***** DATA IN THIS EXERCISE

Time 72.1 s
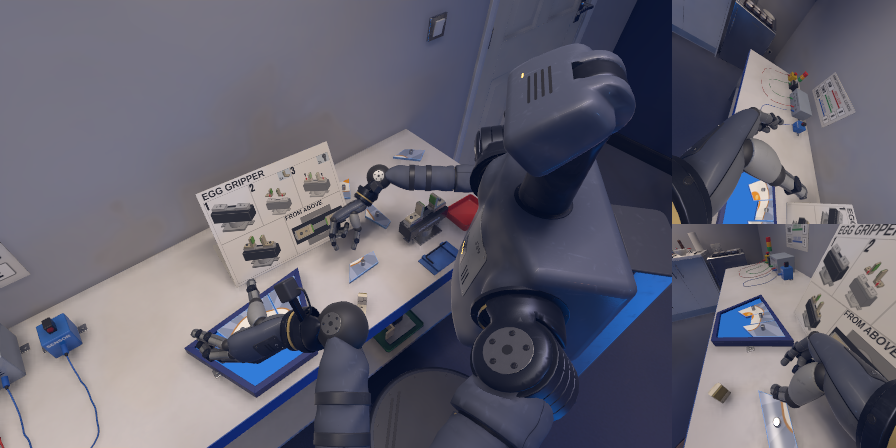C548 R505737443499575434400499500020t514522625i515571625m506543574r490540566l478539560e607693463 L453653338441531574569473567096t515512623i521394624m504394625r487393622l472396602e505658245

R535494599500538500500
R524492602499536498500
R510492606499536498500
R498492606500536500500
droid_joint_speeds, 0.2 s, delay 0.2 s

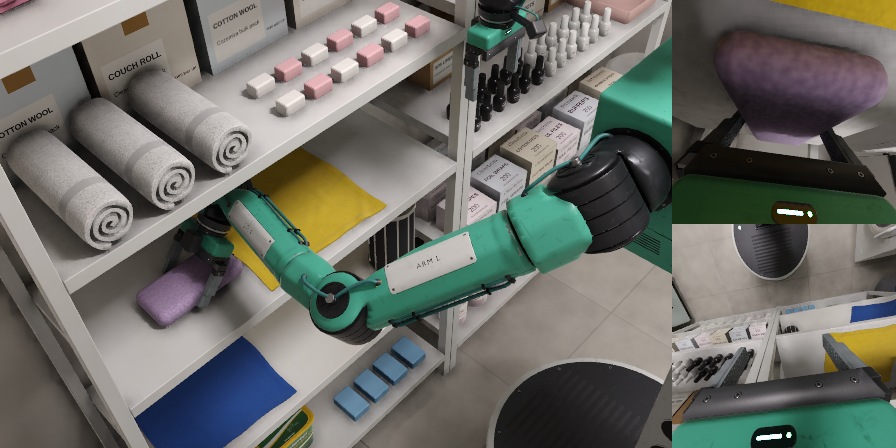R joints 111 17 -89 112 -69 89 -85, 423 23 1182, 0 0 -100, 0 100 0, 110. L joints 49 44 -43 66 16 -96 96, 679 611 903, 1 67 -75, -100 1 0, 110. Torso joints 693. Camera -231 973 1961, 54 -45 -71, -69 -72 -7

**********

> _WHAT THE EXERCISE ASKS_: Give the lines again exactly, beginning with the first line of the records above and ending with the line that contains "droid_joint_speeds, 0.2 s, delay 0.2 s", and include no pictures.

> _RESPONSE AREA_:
Time 72.1 s
C548 R505737443499575434400499500020t514522625i515571625m506543574r490540566l478539560e607693463 L453653338441531574569473567096t515512623i521394624m504394625r487393622l472396602e505658245

R535494599500538500500
R524492602499536498500
R510492606499536498500
R498492606500536500500
droid_joint_speeds, 0.2 s, delay 0.2 s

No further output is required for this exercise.